BACP recognises and values different entry routes to the counselling and psychotherapy profession. The diverse range of backgrounds, approaches, philosophies and professional training that our members bring to their work is a huge strength of BACP, and we believe SCoPEd would further enhance and embed that diversity. Ensuring fair access to the profession is critically important for trainees and clients, and a key part of our Equality, Diversity and Inclusion (EDI) strategy.

Some members have asked us if they would have to complete higher and expensive training as part of their professional development to move between columns. We’ve been able to reassure them that this is not the case. The gateways within the draft SCoPEd framework mean that members would be able to progress between columns by evidencing their knowledge and skills if they choose to do so, without having to retrain.

Unlike many professions that have moved away from vocational training and put an emphasis on academic levels of achievement in order to gain professional recognition, the draft SCoPEd framework protects and encourages those who undertake vocational training.

Far from disadvantaging those who cannot afford a more academic route, the draft framework sets out in very clear terms the huge range of skills of those who do undertake vocational trainings. We have never been able to represent those skills as clearly as we can now, with the column A competences and practice standards. We know these vocational trainings attract a more diverse student group – diverse in terms of class, social and economic status, culturally, educationally and in many other ways too. They are more affordable, more accessible (both geographically and in other ways) and sit very close to the communities they serve. This is a fantastic feature of our training landscape that we value highly, and SCoPEd would support and strengthen that.

The draft framework will enable members who enter via this route to access other columns via mechanisms that enable them to evidence having acquired further knowledge, skills and competence without having to embark on higher-level academic training, which may be expensive. This is currently very difficult, if not impossible, in some cases. As the framework is currently in draft form, we’re not able to provide the details of these gateways or mechanisms. We’re committed to communicating these to members once developed.

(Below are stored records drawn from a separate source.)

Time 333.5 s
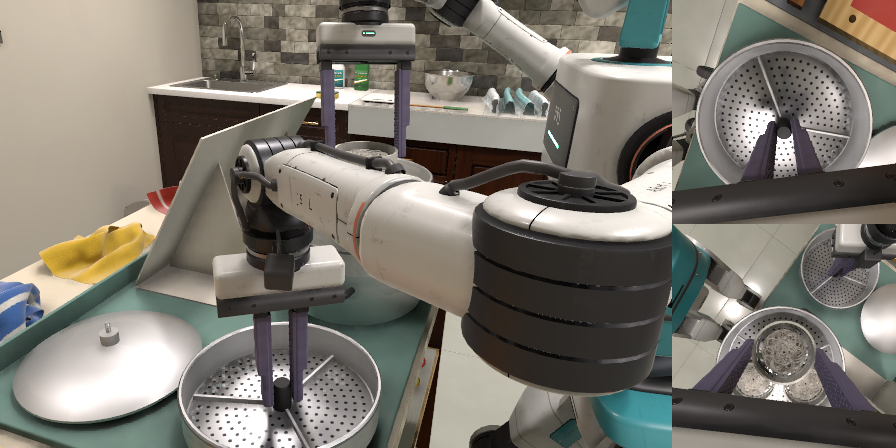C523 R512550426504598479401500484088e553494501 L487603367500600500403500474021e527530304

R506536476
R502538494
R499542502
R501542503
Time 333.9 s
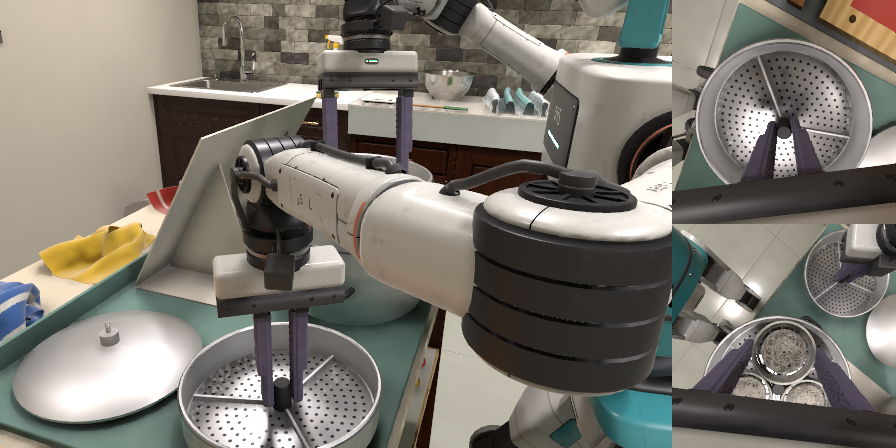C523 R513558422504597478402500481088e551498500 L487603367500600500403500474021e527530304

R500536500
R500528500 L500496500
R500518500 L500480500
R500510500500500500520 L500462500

While it is likely that top-up trainings will emerge to help people access other columns, there will also be other routes for those who acquire the competence and experience in other ways. This is where the framework would foster and enable diversity in ways that are more flexible. Furthermore, BACP is developing a full EDI strategy that will actively support progression for those who may have started with a vocational diploma mapped to column A and who wish to benchmark themselves to another column.

The skills and abilities of those in column A have never been captured or understood so clearly and this is something to celebrate as it will enable BACP to advocate for access to more paid opportunities. The SCoPEd framework embeds the principle of progression for all, rather than offering a single entry point, as in some other professions, and this, over time, will help increase diversity at every level.

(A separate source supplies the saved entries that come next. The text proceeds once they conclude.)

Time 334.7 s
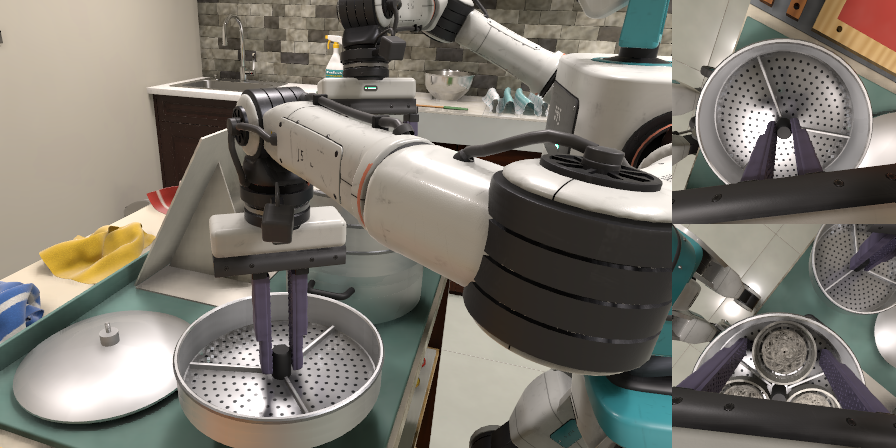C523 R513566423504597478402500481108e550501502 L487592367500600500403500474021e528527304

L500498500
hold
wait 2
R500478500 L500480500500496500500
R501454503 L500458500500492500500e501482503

Suky Kaur, Head of Stakeholders Relations at BACP, says, ‘It’s vitally important that we work to remove barriers to entry to the profession and look at what representation should look like, so that the profession can reflect and serve the public. We need to ensure that those from disadvantaged backgrounds are able to train and thrive; therefore we’ll look to pilot a bursary scheme to support fully paid access to training at entry level and also to enable progression within the profession, alongside supporting trainees with mentoring support.’